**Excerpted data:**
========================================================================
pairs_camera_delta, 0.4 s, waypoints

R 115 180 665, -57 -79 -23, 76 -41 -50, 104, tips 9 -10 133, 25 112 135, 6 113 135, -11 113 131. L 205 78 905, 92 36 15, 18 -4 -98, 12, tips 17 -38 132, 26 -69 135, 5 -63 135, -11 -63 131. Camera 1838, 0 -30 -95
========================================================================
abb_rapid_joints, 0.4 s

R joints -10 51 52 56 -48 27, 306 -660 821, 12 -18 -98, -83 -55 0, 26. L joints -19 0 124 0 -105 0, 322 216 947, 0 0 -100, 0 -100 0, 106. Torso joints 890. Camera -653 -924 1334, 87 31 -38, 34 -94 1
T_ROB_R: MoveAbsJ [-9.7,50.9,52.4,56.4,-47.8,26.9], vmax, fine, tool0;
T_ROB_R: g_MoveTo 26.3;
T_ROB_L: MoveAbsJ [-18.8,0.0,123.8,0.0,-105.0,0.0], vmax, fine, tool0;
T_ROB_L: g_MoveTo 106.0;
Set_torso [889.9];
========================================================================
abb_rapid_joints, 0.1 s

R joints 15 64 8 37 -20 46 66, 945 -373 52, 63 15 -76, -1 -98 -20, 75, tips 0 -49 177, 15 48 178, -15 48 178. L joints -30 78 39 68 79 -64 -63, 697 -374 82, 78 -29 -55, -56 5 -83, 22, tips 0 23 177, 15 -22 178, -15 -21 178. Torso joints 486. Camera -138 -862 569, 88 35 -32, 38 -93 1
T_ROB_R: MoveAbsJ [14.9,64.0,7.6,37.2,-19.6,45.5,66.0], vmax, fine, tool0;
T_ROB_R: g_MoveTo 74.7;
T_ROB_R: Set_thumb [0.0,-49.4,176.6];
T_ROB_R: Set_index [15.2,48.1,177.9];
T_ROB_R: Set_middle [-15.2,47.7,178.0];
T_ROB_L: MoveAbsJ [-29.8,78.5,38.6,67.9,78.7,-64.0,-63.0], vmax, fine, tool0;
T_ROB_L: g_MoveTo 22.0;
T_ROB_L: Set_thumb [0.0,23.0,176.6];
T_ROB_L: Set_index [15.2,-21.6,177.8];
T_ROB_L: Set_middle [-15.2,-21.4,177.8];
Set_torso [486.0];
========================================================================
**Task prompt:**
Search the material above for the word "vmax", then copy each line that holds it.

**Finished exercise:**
T_ROB_R: MoveAbsJ [-9.7,50.9,52.4,56.4,-47.8,26.9], vmax, fine, tool0;
T_ROB_L: MoveAbsJ [-18.8,0.0,123.8,0.0,-105.0,0.0], vmax, fine, tool0;
T_ROB_R: MoveAbsJ [14.9,64.0,7.6,37.2,-19.6,45.5,66.0], vmax, fine, tool0;
T_ROB_L: MoveAbsJ [-29.8,78.5,38.6,67.9,78.7,-64.0,-63.0], vmax, fine, tool0;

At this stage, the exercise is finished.